Sorter node Niggle

Hi,

There is a rather annoying aspect to the Sorter node which I keep meaning to report.

If you sort in Ascending order on a column, any rows with Missing Values are brought to the top of the list. This is quite frustrating, as I would say in all cases, it is not what the user wants.

Surely any rows with missing values should be ignored during the sorting procedure, and therefore those rows with missing values are put at the end of the sorted list, regardless of whether ascending or descending is used.

If there is a reason why users would want missing values at the top, then please off a checkbox in the Sorter node configuration to be able to choose not to Sort on missing values.

 

Simon.

Are there any plans for the sorter node to better handle missing values please.

Simon.

Can anything be done to address the handling of missing value cells when being sorted with the sorter node.

 

Please!!

Simon.

Hi Simon,

Let me discuss this with the group. I see your point and I guess we will need to add an option to the sorter (be it just for backward compatibility reasons). I assume you would want to have the same option in the table view (that allows sorting by clicking the column header)?!

I'm not sure if we can add this for v2.6 already as it's low level API and the sorter is used in quite a lot of different places.

Cheers,
  Bernd
 

Thanks for bringing up with the group.
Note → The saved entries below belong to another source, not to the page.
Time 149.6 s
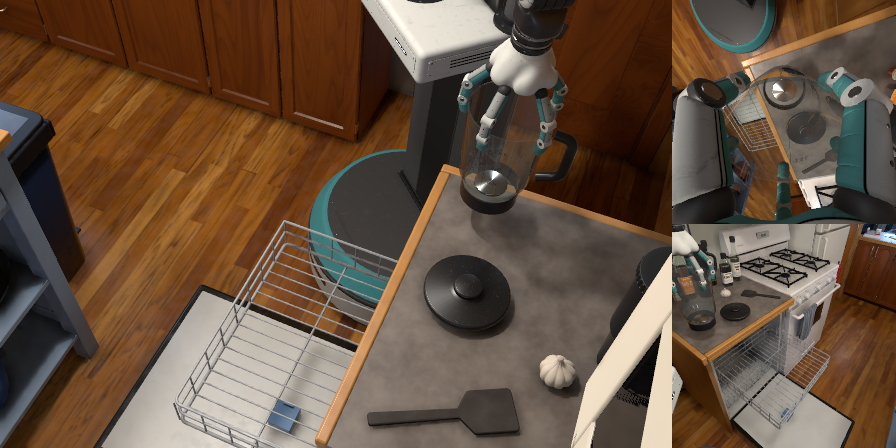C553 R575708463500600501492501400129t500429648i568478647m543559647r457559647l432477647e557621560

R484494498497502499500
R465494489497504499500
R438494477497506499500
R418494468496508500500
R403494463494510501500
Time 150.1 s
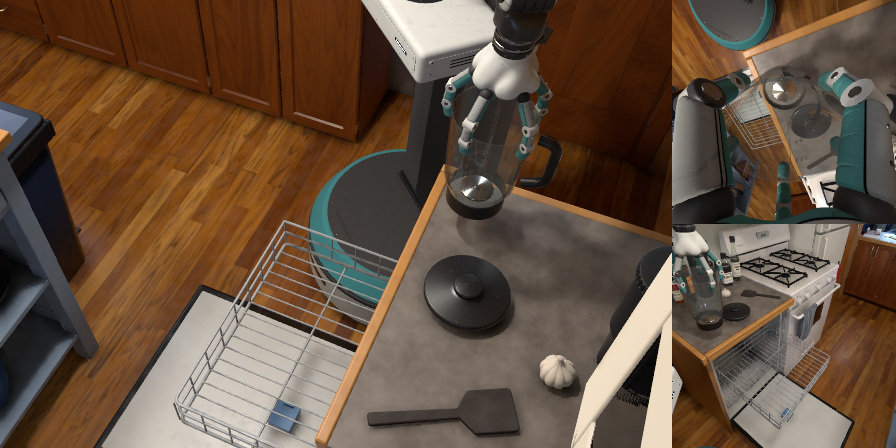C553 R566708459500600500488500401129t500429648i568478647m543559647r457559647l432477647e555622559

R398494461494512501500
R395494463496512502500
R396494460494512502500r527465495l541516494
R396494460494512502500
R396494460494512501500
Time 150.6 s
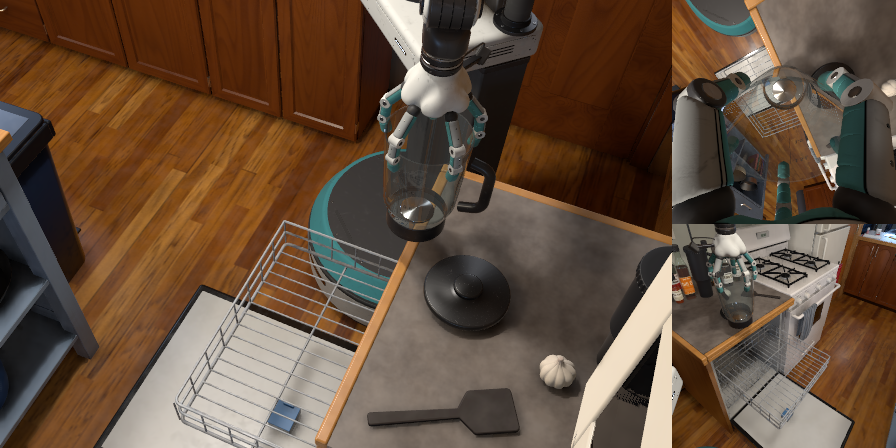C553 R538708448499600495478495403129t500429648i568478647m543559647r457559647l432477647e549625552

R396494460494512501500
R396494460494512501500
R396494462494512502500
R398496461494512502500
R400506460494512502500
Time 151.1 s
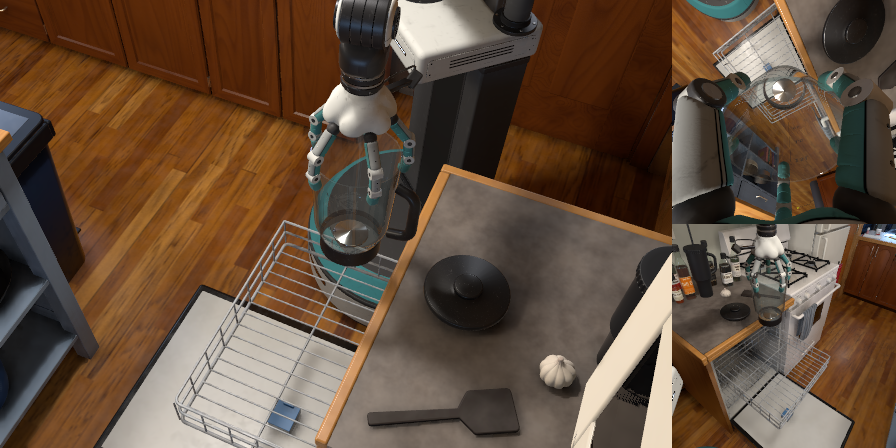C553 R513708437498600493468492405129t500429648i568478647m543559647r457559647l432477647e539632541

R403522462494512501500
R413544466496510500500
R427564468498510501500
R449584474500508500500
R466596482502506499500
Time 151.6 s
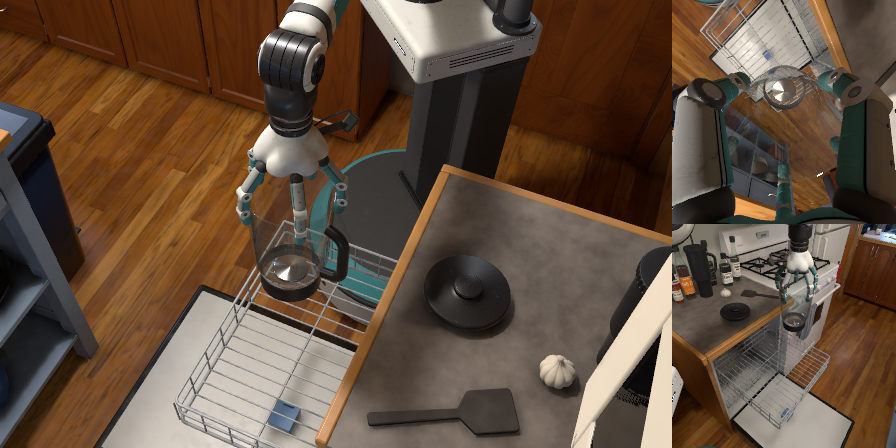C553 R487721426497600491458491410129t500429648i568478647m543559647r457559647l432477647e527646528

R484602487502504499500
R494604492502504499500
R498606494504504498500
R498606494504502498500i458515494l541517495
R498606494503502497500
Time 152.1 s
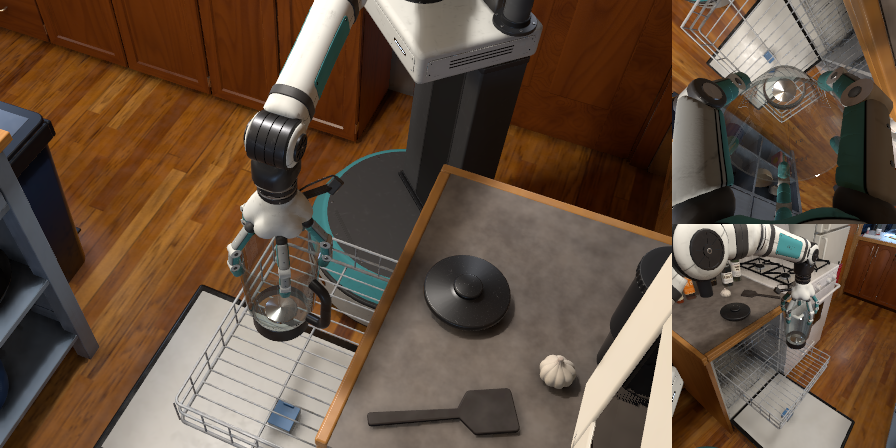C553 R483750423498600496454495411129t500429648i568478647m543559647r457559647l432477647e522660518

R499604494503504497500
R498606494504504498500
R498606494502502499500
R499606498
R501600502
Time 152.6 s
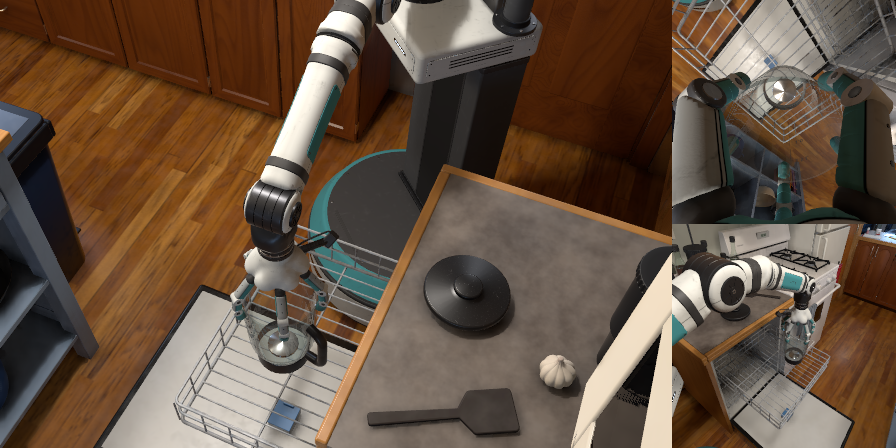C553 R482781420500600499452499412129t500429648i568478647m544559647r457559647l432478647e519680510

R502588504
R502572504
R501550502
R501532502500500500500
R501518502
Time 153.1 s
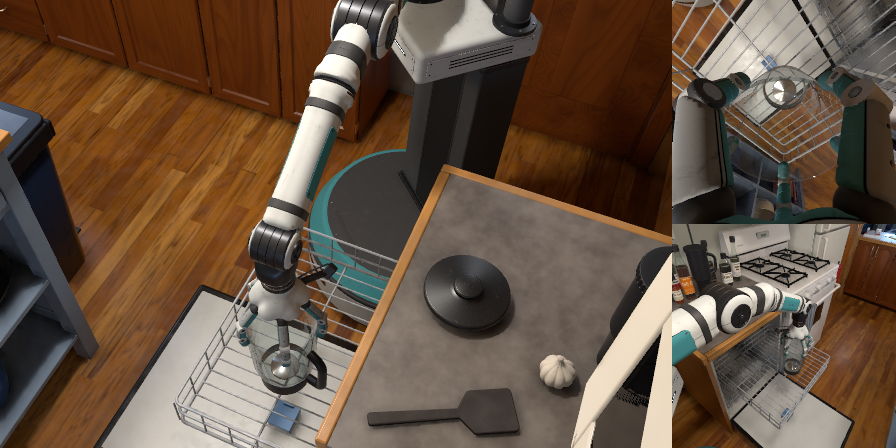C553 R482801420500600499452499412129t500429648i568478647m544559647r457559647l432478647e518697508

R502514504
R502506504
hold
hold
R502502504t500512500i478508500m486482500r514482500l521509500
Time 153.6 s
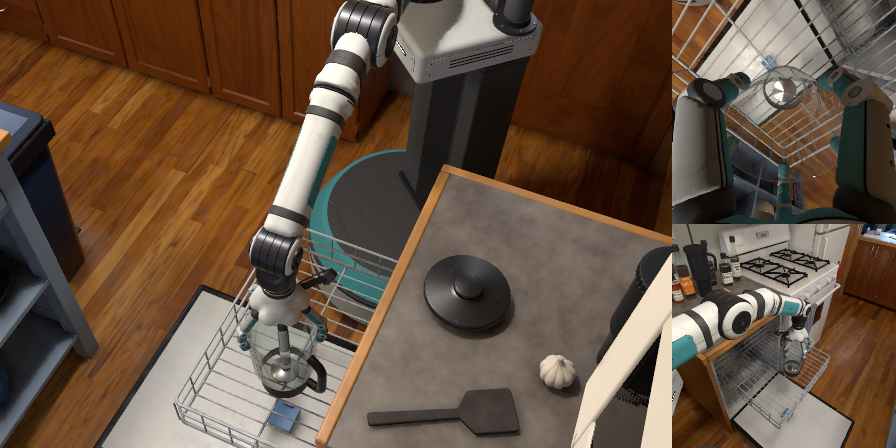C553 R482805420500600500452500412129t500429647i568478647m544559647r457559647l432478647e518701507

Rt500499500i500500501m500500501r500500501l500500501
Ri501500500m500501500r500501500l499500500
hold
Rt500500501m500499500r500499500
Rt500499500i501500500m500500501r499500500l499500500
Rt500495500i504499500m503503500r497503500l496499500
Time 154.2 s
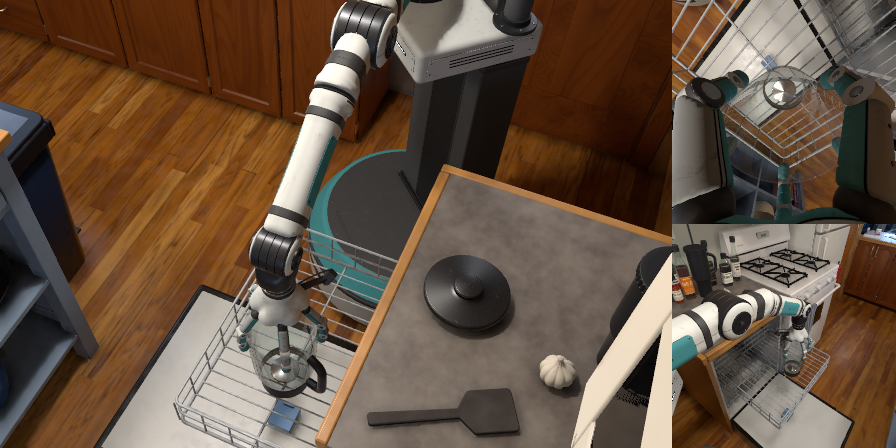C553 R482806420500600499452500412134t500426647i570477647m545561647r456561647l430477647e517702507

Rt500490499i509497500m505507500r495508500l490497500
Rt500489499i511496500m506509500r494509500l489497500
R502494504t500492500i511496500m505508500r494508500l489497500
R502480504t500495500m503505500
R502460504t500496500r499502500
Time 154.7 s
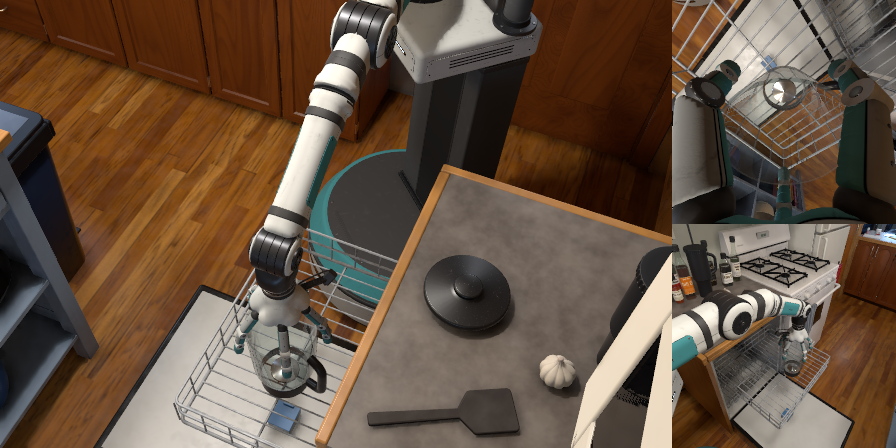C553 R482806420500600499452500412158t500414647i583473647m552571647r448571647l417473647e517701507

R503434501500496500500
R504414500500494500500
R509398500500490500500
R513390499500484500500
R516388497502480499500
I hope something can be done.

In order to retain backward compatibility, I guess a checkbox can be used which says "Move Missing Cells to end of sort list".

The same option in the table view would be most welcome also.

I can never think of a reason why a user would want empty cells listed at the start of a sorted list.

Thanks,

Simon.

Hi Simon,

this actually triggered quite a series of discussions internally. Bernd already has an implementation ready to go but we are rather uncertain if it's really a good idea to put this type of functionality into a sorter node (or a sorter button in a view). Moving missing values always to the end of a table (no matter which order one uses for the sorting of the non-missing rest) breaks the semantics of the sorting. In a way one is not sorting the missing values anymore but one filters them and puts them at the end. Sometimes they are smaller than everything, the other times they are larger but it's only implicitly defined.

From my perspective this is something one would rather see in a workflow as an explicit node modeling the "filter out missing values (and append to end of table)" using a node or maybe two. I am even less sure how to communicate this to a user inside a view. I do understand your use case, but I have also seen (and actually had them myself) cases where I was quite interested in the missing values: by knowing they are considered larger or smaller than all other possible values (which is not an alltogether unrealistic guess), I know they will show up on the top of the table if I sort either ascendingly or descendingly. So one or two clicks will get them. With your proposed setup I always need to scroll down to the end of the table. And I can already see posts on this forum where users complain about their missing values "disappearing" from the table view...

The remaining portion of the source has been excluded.